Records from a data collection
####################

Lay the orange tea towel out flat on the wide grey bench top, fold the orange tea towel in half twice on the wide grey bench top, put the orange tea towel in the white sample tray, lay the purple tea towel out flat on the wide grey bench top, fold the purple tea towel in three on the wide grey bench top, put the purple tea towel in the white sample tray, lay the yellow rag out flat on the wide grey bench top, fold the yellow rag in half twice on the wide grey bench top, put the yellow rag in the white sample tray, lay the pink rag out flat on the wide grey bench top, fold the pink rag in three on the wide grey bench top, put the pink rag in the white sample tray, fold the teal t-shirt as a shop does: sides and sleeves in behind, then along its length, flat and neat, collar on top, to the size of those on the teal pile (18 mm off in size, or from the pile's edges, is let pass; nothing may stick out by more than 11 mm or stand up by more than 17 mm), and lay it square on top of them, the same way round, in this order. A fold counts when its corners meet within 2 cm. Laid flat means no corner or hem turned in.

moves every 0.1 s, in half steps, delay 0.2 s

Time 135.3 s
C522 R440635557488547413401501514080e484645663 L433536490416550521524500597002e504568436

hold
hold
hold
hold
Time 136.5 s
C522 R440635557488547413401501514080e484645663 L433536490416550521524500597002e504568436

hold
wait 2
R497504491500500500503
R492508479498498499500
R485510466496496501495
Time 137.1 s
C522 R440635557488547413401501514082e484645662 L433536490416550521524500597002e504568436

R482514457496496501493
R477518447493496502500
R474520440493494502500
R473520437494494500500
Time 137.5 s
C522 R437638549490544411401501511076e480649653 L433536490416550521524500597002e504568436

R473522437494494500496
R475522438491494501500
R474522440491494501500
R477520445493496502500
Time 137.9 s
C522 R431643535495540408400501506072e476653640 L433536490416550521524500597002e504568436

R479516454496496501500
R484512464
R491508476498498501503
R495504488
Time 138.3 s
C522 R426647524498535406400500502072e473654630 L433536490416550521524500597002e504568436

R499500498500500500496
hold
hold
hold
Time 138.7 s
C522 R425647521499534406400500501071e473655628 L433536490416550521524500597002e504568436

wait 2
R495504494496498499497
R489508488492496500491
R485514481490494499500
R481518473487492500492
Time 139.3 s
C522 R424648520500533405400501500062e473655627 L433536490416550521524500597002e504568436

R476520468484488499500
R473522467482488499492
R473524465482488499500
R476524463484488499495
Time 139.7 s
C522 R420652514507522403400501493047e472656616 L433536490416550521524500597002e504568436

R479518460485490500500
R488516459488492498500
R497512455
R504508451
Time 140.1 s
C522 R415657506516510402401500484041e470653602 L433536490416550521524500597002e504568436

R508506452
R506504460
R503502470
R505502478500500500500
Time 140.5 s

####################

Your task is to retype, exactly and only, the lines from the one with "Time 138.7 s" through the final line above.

Time 138.7 s
C522 R425647521499534406400500501071e473655628 L433536490416550521524500597002e504568436

wait 2
R495504494496498499497
R489508488492496500491
R485514481490494499500
R481518473487492500492
Time 139.3 s
C522 R424648520500533405400501500062e473655627 L433536490416550521524500597002e504568436

R476520468484488499500
R473522467482488499492
R473524465482488499500
R476524463484488499495
Time 139.7 s
C522 R420652514507522403400501493047e472656616 L433536490416550521524500597002e504568436

R479518460485490500500
R488516459488492498500
R497512455
R504508451
Time 140.1 s
C522 R415657506516510402401500484041e470653602 L433536490416550521524500597002e504568436

R508506452
R506504460
R503502470
R505502478500500500500
Time 140.5 s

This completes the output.